8. He cut his teeth in repertory theatre in his early 20s but thinks his acting then was ‘terrible’
Cox’s first professional acting jobs in the theatre came as part of repertory companies, first at the Lyceum in Edinburgh then in Birmingham. It gave him the opportunity to play a vast array of roles and find his way as an actor. “It was an amazing time and I went to the West End – that was my first journey to the West End when I was 21,” he recalls, but is blunt about his youthful promise: “I was terrible in all of the roles, it has to be said, but it was a wonderful, wonderful experience. Young actors don’t get that experience now, it’s just a shame.”
9. He tried the Hollywood life but it didn’t suit him
Cox currently resides in New York and still loves his Scottish homeland, but could never live in LA. “I remember I went to Hollywood in the seventies,” he says. “The life then – the fastness of the life, the glibness of the life – is something that I really couldn’t take. I really couldn’t handle it.
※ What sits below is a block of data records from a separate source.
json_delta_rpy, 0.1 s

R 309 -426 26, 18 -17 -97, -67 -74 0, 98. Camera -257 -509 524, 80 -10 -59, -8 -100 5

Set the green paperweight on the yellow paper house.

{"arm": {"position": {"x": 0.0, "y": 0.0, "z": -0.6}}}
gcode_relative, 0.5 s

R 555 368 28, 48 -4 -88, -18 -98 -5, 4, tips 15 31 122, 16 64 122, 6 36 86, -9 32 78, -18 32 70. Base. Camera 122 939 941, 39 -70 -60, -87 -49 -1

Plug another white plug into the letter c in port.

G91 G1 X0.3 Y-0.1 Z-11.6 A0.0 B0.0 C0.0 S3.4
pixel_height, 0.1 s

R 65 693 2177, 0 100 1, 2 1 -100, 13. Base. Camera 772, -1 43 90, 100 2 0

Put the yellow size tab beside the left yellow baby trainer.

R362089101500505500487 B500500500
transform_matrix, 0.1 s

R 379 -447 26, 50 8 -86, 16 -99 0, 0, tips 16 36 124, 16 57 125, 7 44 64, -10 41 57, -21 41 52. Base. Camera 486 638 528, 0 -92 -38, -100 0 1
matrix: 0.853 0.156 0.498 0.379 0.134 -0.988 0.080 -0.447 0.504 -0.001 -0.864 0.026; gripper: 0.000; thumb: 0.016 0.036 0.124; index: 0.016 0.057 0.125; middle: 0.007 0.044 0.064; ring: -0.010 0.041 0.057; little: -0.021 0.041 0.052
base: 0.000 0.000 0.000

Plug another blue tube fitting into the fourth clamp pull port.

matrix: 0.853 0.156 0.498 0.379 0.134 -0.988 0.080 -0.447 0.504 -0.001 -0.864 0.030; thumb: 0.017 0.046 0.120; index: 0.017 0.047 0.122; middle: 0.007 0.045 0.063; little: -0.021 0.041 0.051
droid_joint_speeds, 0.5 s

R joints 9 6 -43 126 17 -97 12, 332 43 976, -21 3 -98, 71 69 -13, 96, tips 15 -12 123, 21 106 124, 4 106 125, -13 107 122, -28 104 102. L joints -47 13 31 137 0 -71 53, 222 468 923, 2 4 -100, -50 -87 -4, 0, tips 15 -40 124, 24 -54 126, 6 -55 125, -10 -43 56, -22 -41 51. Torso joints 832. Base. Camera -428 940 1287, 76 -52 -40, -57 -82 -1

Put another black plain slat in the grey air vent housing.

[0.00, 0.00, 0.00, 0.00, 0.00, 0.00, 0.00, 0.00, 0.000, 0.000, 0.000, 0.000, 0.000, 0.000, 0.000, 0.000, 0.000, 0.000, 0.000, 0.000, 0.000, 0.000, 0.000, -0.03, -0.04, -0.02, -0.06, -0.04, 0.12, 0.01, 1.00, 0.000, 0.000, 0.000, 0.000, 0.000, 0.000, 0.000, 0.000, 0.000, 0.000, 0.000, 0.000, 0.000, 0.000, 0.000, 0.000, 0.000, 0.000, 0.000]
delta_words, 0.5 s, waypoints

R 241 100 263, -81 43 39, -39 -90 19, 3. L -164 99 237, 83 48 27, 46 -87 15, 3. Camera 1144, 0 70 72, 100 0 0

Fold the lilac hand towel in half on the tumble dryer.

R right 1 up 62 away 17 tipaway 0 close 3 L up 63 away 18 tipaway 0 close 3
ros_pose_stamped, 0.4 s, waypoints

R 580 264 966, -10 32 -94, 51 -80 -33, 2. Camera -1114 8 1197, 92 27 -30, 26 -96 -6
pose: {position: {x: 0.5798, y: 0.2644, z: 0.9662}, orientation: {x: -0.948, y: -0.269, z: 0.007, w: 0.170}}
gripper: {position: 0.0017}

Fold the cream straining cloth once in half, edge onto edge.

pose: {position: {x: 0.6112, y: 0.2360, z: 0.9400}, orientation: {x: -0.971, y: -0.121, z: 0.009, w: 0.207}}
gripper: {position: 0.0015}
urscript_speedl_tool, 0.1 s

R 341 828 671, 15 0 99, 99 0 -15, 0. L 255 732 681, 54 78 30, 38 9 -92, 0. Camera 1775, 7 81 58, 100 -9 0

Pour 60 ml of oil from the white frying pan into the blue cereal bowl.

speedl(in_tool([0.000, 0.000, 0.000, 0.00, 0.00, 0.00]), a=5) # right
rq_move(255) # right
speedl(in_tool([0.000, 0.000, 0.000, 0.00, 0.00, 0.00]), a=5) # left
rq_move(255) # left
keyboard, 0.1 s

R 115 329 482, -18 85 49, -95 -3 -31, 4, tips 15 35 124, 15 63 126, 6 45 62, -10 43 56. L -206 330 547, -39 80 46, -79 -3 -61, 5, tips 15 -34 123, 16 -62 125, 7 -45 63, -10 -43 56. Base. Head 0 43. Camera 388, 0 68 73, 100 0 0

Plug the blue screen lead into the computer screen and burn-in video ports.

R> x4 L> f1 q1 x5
I just came back, did my work, as my old friend [actor] Fulton Mackay used to say: ‘Follow your mercenary calling and draw your wages.’”
10. He shares only his misanthropy with his Succession character Logan Roy
In the last couple of years Cox has had phenomenal success playing a Rupert Murdoch-like media tycoon in Succession, but the character is almost entirely unlike him. “I think Logan and I both have one thing in common: we find the human experiment rather disappointing,” he says. “I flirt with misanthropy all the time, but I’m an optimist so I always come down on the good side.”